Quarterly report pursuant to Section 13 or 15(d)

Subsequent Events

v3.19.2
Subsequent Events
9 Months Ended
May 31, 2019
Notes to Financial Statements  
Note 9: Subsequent Events

The Company granted 215,000 incentive stock options to employees with a weighted average grant-date exercise price of $0.45, which vest over a service period of 48 months. The stock options were valued using the Black-Scholes option-pricing model.

 

The Company issued 163,888 shares of common stock as repayment of $65,000 in principal from the March 2019 convertible notes at a weighted average effective conversion rate of $0.3966.

 

The Company entered into a $325,000 promissory note to one of its majority shareholders, effective June 4, 2019, with no maturity date and carrying a coupon rate of 5% per annum. In as much as after discussing the aforementioned promissory note with the Company’s counsel, management does not believe the aforementioned loan violates the Sarbanes Oxley Act (the “Act”). However, since the recipient is one of the majority shareholders it could be construed as a violation of the Act, therefore the Company is pursuing remedies to cure this uncertainty by repurchasing shares of common stock in satisfaction of the aforementioned loan.

 

On June 7, 2019, and June 10, 2019, the Company received notices from two of its institutional investors that the Company was in default due to missed principal and interest payments under the terms of the Notes. On June 27, 2019, the Company reported that is has informed its convertible note holders that it will cease honoring conversion requests of the 2018 and 2019 Notes forcing a voluntary default of these instruments. The Company is pursuing a renegotiation and amendment of these instruments in an effort to avoid litigation. The Company is requesting to amend the terms of the notes to remove the conversion features and revise the cash amortization schedule to be more in alignment with the Company’s improving cash flow, among other items.

 

On June 3, 2019, one of its institutional investors filed claim in the United States District Court, Southern District of New York seeking preliminary injunctive relief against the Company to immediately deliver one million shares of the Company’s common stock and to honor all future conversion requests duly submitted in accordance with the terms of the notes.
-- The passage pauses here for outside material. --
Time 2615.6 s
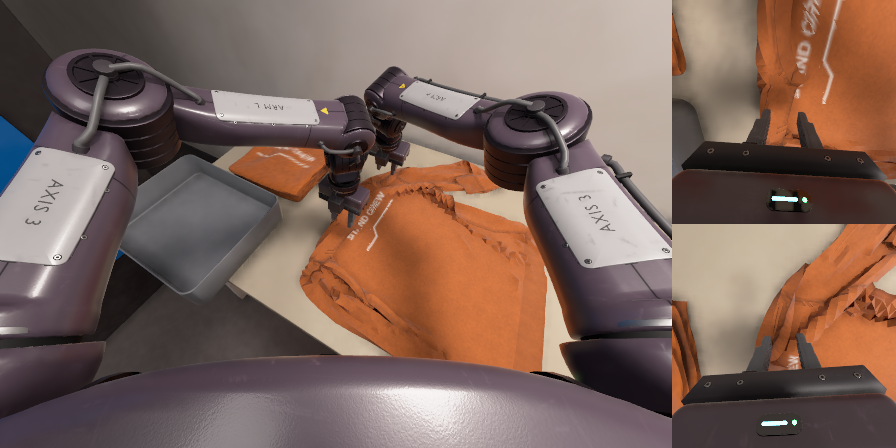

The Company has been served on July 10, 2019. The claim will be heard by the court on July 24, 2019.

 

On July 9, 2019, the Company’s board of Directors authorized the repurchase of up to 10 million shares of our outstanding common shares as market conditions warrant over a period of 18 months.

 

Management has evaluated subsequent events pursuant to the issuance of the interim unaudited consolidated financial statements and has determined that other than listed above, no other subsequent events exist through the date of this filing.